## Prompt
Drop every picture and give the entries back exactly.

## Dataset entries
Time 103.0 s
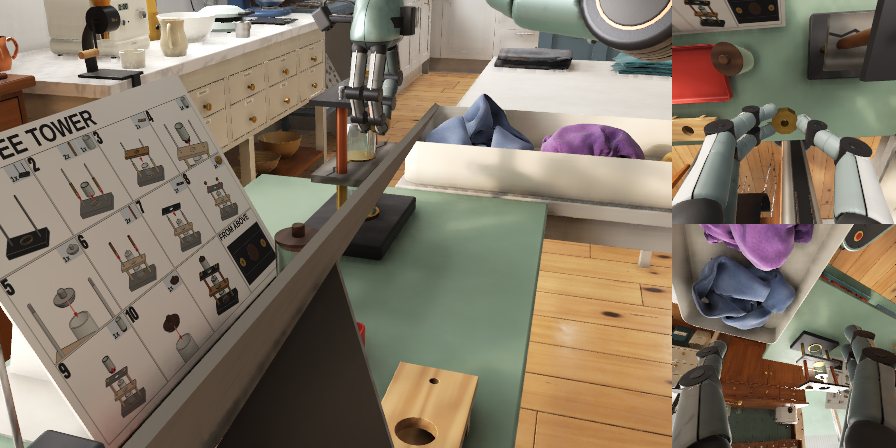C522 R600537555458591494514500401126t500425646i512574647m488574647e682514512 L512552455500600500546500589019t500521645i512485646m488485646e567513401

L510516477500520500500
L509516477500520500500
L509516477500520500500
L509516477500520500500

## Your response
Time 103.0 s
C522 R600537555458591494514500401126t500425646i512574647m488574647e682514512 L512552455500600500546500589019t500521645i512485646m488485646e567513401

L510516477500520500500
L509516477500520500500
L509516477500520500500
L509516477500520500500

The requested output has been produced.